Background information
- Also known as: The Dusters
- Origin: Washington, D.C., United States
- Genres: Post-hardcore
- Years active: 1996–2003
- Labels: Superbad; Dischord;
- Past members: Alec Bourgeois; Bill Colgrove; Ben Azzara; Mark Lacrasse; Jesse Quitsland;

= The Capitol City Dusters =

American post-hardcore band

The Capitol City Dusters (also known as The Dusters) were an American post -hardcore band formed in Washington, D.C., in 1996. The group's 1998 debut album combined elements of the hardcore punk movement in D.C., as well as sentiments reminiscent of the first wave of punk music. In 2002, after a brief hiatus, the band released a second full-length, Rock Creek.

== History ==

Originally known as the Dusters, the band formed in Washington, D.C., featuring the trio of Alec Bourgeois (lead guitar, vocals), Bill Colgrove (bass guitar, vocals), and Ben Azzara (drums). All three possessed experience in earlier punk bands, including Bourgeois' group Severin — which released an album and several singles on Dischord Records in the early 1990s — Azzara's the Delta 72, and Colgrove's New York–based band, Foundation. The trio made its live debut at the Black Cat nightclub on June 2, 1996, sharing the bill with Regulator Watts and the Most Secret Method.

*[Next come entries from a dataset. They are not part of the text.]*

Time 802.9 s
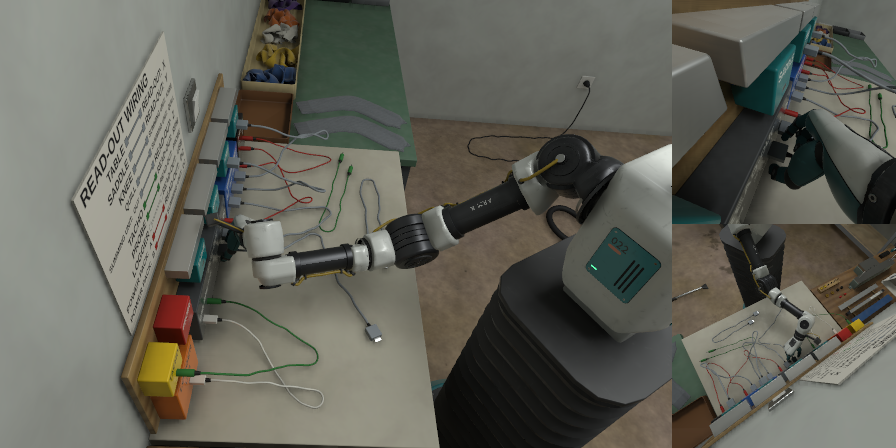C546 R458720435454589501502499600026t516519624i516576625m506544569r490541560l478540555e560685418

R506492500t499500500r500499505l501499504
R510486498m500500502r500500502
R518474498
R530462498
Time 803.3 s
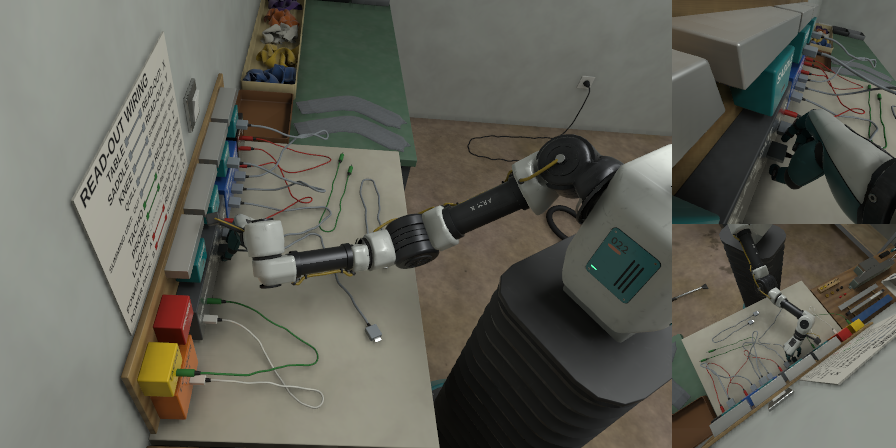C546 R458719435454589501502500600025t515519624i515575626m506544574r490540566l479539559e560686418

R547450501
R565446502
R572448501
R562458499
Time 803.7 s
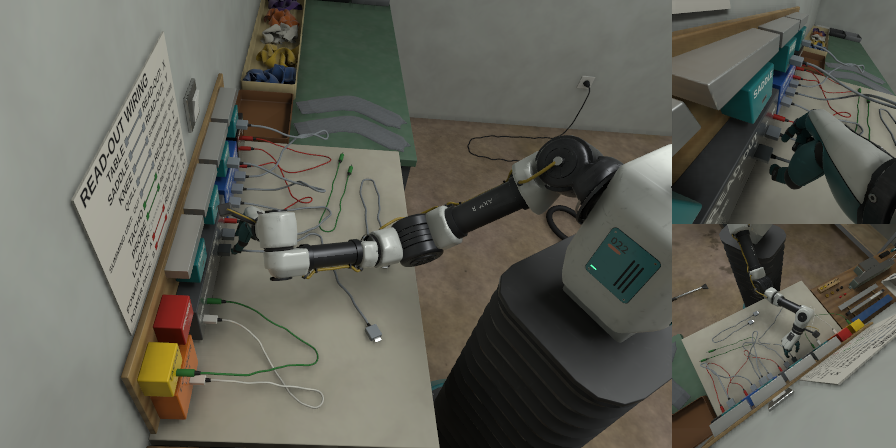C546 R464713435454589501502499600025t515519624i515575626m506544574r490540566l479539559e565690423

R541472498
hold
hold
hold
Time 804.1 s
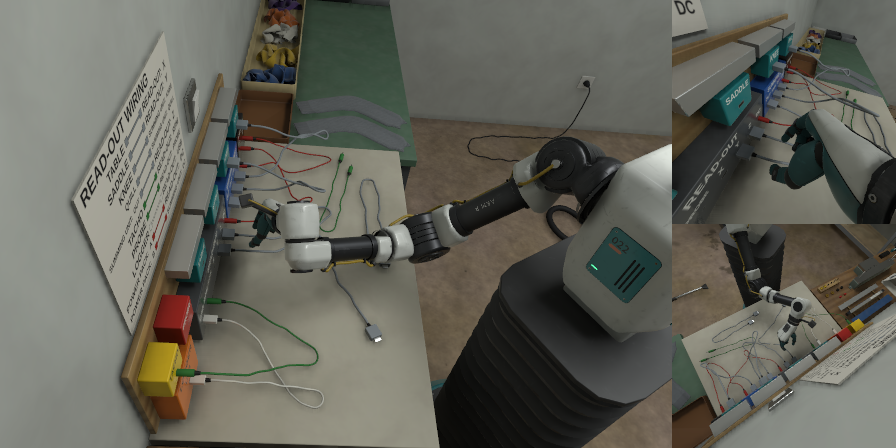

In October 1996, the Dusters released the single, "Forest Fire," backed with "Seventeen", on Superbad Records, a record label operated by Bourgeois and distributed by Dischord Records. In early 1997, three songs by the band were featured on a split EP with fellow D.C. group, the Most Secret Method. The EP was also a co-release of Superbad and Dischord Records.

Shortly after the split EP was distributed, Colgrove departed the Dusters to establish a web design business, Threespot Media. Mark Lacrasse joined the band briefly as the Dusters' guest bassist to record their debut studio album, Simplicity. It was released in October 1998 under the name the Capitol City Dusters to avoid confusion between the D.C. band and similarly named groups. According to the British punk fanzine Fear and Loathing, Simplicity possessed "a simpler, at times melodic, at other times harder sounding post-punk hybrid. Something like Jawbox at their more inventive."

After recruiting bassist Jesse Quitsland, the band embarked on a US tour in late 1998 and early 1999 followed by a European tour accompanied with Spanish band Aina. The two acts concluded the tour with a split single, and the Capitol City Dusters took a year-long hiatus to rest from their hectic scheduling.

By 2001, the band returned from their break to record their second album Rock Creek, released in April 2002. Recognized as a concept album, Allison Fields of Pitchfork noted Rock Creek possesses influences from Fugazi on several tracks, most notably the opening song "Superimposed". The styles of the band, as music critic Jimmy Askew wrote for Snap Pop magazine, perfected the blend "between Quitslund’s quirky arrangements and guitarist Alec Bourgeois’ straightforward pop". Reception of the album was generally positive, as several reviews pointed to Rock Creeks stylistic similarities to early 1990s D.C. hardcore.

To support the release of Rock Creek, the Capitol City Dusters conducted extensive tours throughout the US and Europe, often with Aina, throughout the year. Although the album and tour were the group's most successful to date, they disbanded in 2003.